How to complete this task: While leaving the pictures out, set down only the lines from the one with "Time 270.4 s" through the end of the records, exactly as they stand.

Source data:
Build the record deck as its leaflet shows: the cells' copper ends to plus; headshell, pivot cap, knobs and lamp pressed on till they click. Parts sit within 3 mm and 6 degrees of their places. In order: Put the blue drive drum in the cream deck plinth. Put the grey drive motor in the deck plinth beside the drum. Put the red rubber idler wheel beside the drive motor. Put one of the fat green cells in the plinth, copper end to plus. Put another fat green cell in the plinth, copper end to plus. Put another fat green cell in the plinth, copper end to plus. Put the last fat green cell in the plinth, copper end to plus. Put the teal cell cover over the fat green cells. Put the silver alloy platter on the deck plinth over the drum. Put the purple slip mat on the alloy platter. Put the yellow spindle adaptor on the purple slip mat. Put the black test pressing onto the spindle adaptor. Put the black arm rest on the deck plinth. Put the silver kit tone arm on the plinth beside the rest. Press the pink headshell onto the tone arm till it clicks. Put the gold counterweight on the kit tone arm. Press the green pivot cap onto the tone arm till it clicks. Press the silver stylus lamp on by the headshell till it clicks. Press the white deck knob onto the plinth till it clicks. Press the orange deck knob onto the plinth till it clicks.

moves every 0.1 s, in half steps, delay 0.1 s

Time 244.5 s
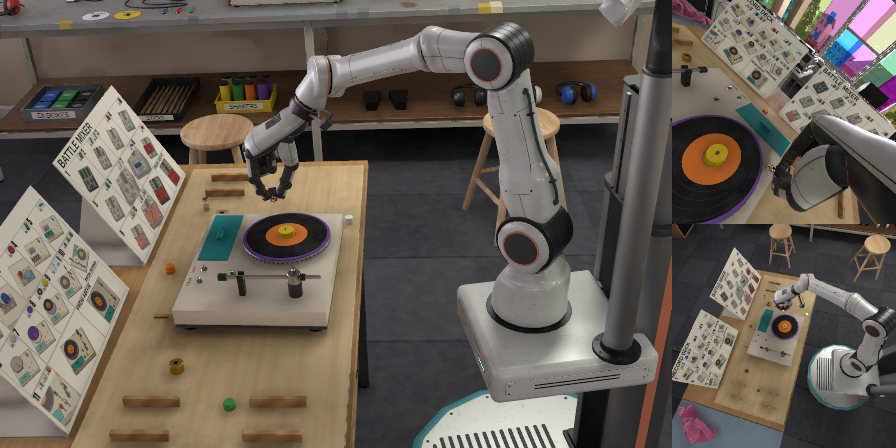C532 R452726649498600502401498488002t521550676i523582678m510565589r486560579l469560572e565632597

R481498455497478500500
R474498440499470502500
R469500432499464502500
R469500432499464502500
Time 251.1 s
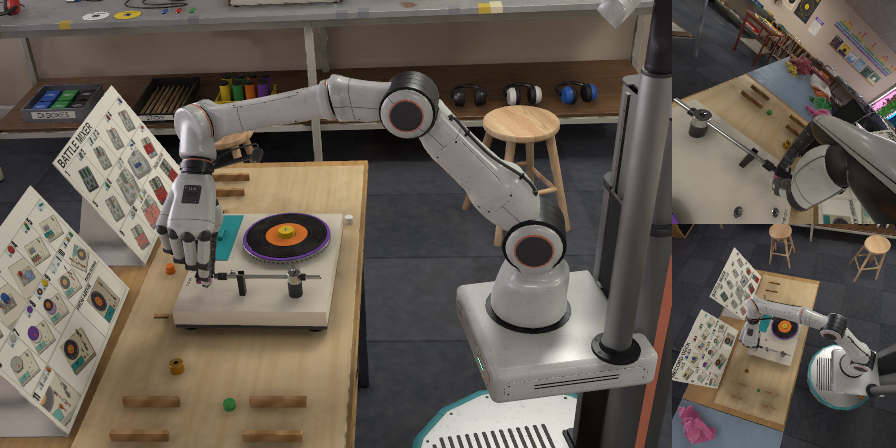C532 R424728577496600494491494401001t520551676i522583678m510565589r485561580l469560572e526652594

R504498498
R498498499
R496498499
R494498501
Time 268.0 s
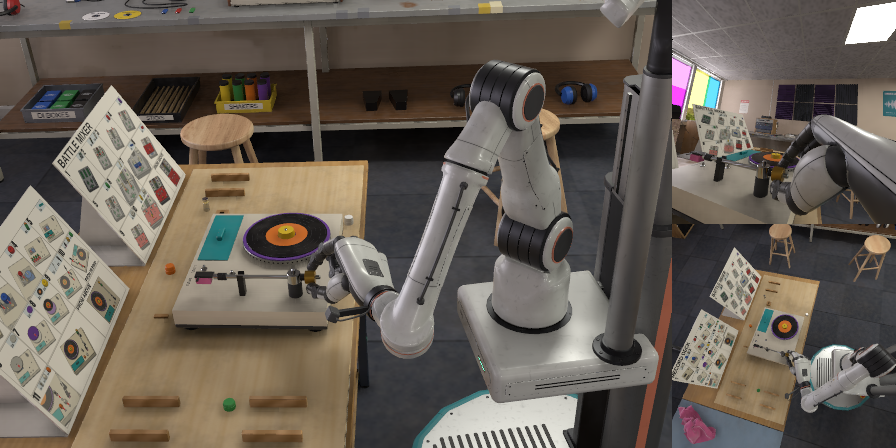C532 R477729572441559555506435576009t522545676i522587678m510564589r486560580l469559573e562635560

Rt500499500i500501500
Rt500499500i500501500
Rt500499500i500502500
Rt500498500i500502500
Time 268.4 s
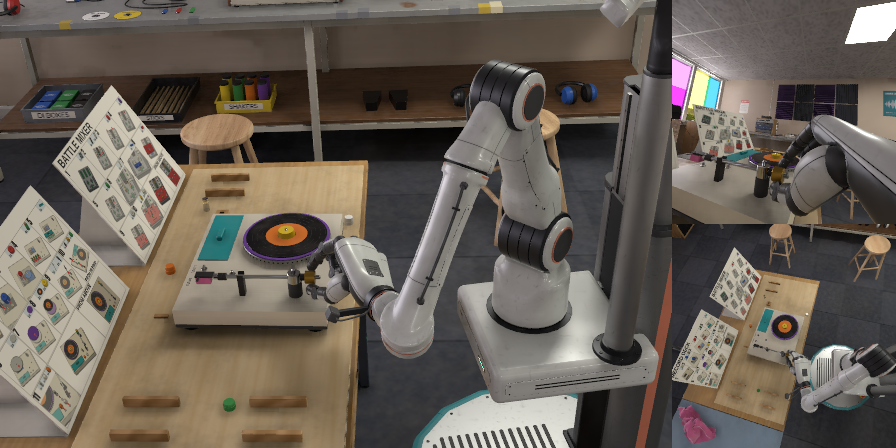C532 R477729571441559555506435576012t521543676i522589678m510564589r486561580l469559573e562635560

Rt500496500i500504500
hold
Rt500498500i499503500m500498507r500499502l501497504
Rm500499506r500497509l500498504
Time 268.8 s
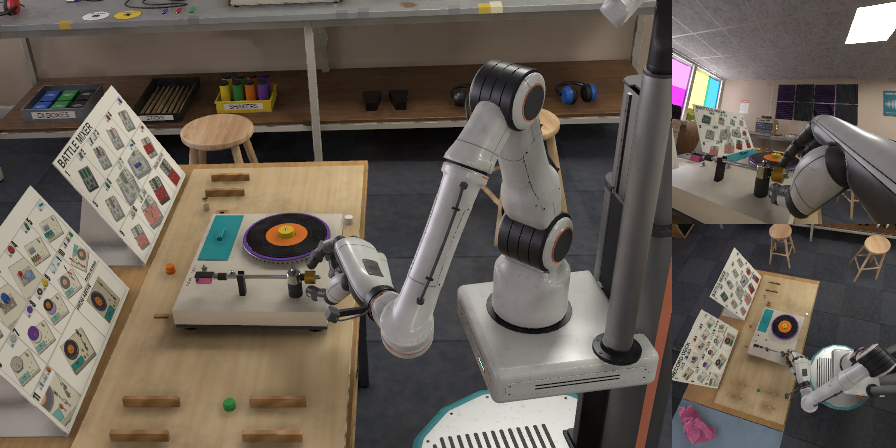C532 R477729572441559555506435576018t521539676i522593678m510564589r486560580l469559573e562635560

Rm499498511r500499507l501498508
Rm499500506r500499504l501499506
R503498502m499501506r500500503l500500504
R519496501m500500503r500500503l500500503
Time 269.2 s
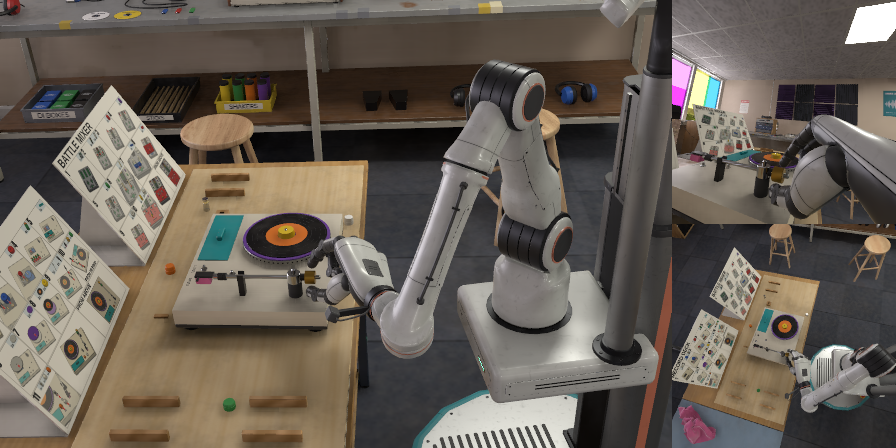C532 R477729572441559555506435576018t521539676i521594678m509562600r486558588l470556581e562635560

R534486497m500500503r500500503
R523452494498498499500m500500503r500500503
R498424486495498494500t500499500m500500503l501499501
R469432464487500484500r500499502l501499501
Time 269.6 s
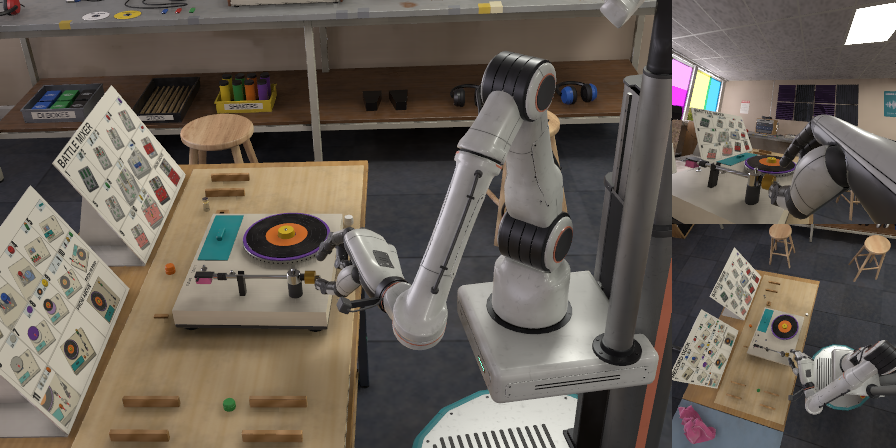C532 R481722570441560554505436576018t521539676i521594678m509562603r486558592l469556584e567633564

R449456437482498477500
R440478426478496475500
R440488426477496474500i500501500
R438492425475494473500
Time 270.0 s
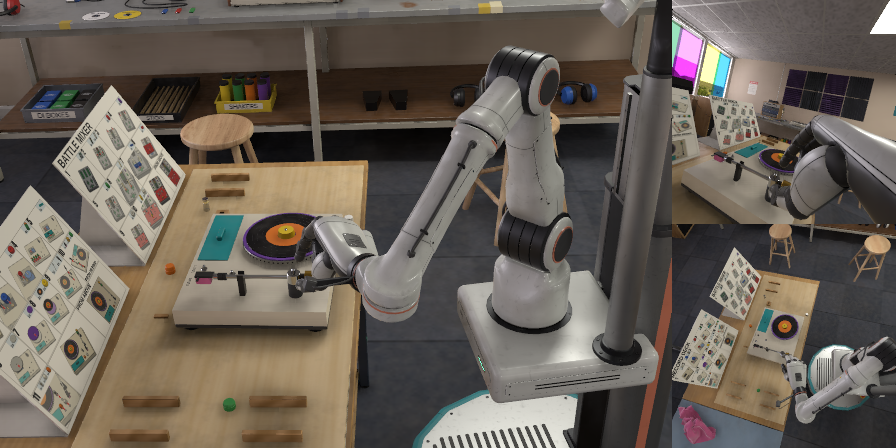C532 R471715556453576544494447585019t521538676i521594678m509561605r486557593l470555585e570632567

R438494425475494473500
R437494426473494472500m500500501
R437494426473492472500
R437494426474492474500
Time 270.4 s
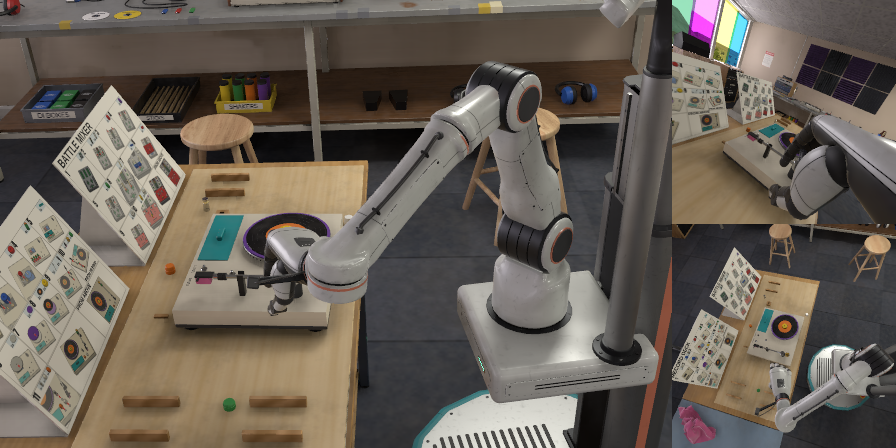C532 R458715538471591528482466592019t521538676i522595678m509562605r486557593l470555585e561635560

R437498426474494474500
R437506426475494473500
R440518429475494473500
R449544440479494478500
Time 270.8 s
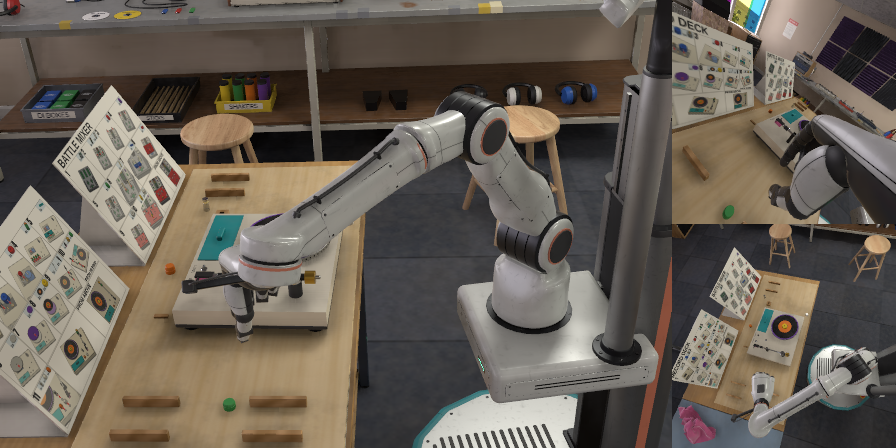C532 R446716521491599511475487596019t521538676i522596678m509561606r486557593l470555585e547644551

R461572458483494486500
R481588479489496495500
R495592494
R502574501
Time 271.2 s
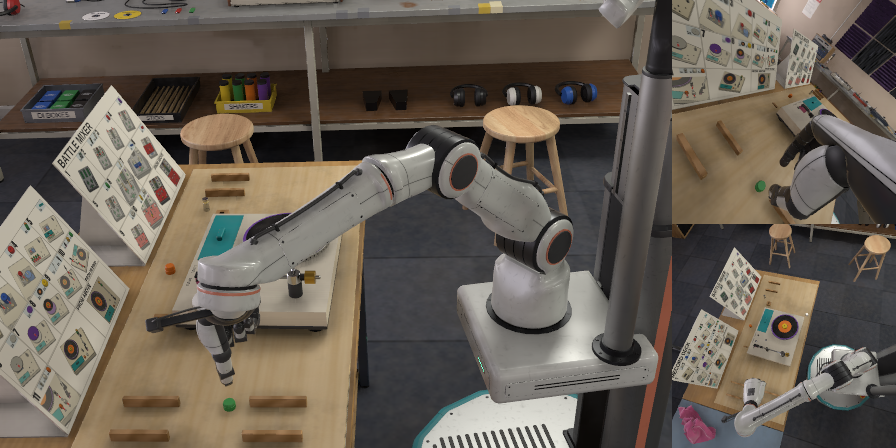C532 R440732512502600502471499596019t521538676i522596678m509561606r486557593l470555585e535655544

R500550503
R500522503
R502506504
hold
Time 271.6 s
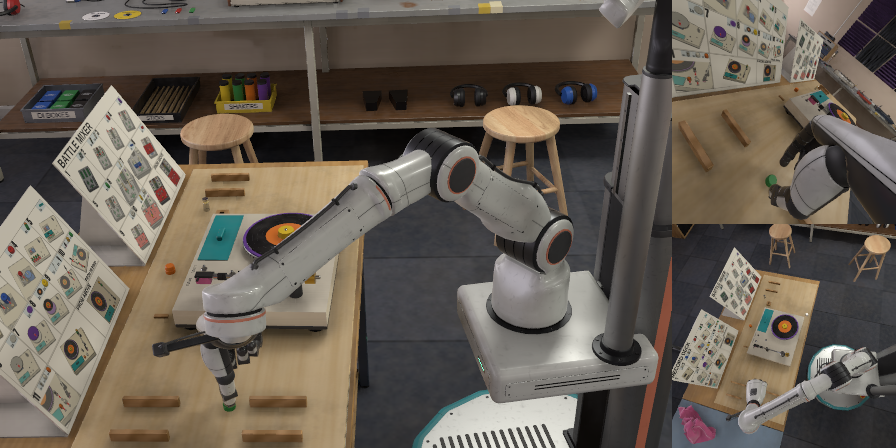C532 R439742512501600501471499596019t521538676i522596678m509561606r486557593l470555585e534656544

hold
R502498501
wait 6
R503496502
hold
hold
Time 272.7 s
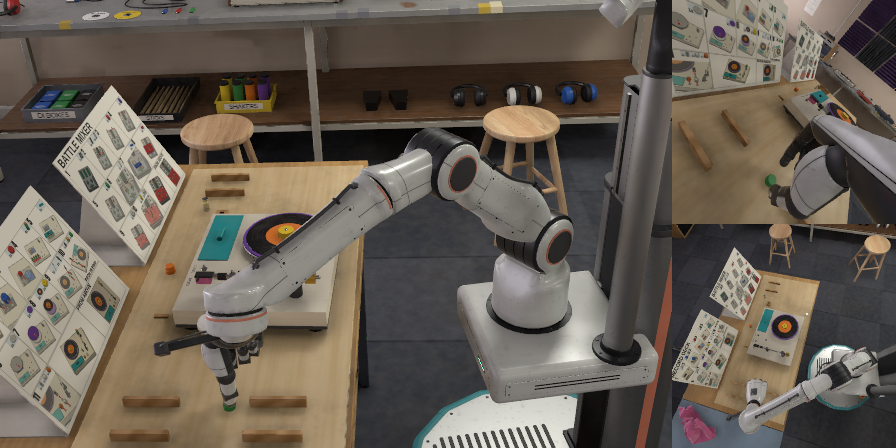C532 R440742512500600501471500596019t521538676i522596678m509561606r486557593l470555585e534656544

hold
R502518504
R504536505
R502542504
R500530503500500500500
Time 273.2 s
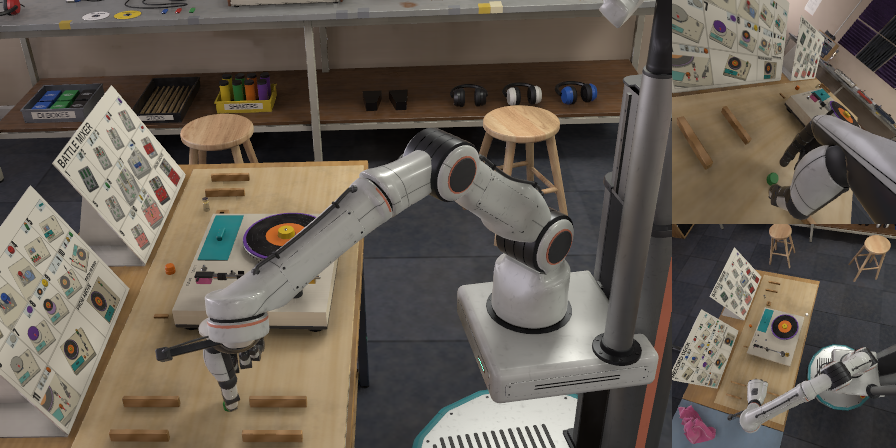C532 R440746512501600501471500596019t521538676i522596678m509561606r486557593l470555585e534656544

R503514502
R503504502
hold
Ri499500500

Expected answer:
Time 270.4 s
C532 R458715538471591528482466592019t521538676i522595678m509562605r486557593l470555585e561635560

R437498426474494474500
R437506426475494473500
R440518429475494473500
R449544440479494478500
Time 270.8 s
C532 R446716521491599511475487596019t521538676i522596678m509561606r486557593l470555585e547644551

R461572458483494486500
R481588479489496495500
R495592494
R502574501
Time 271.2 s
C532 R440732512502600502471499596019t521538676i522596678m509561606r486557593l470555585e535655544

R500550503
R500522503
R502506504
hold
Time 271.6 s
C532 R439742512501600501471499596019t521538676i522596678m509561606r486557593l470555585e534656544

hold
R502498501
wait 6
R503496502
hold
hold
Time 272.7 s
C532 R440742512500600501471500596019t521538676i522596678m509561606r486557593l470555585e534656544

hold
R502518504
R504536505
R502542504
R500530503500500500500
Time 273.2 s
C532 R440746512501600501471500596019t521538676i522596678m509561606r486557593l470555585e534656544

R503514502
R503504502
hold
Ri499500500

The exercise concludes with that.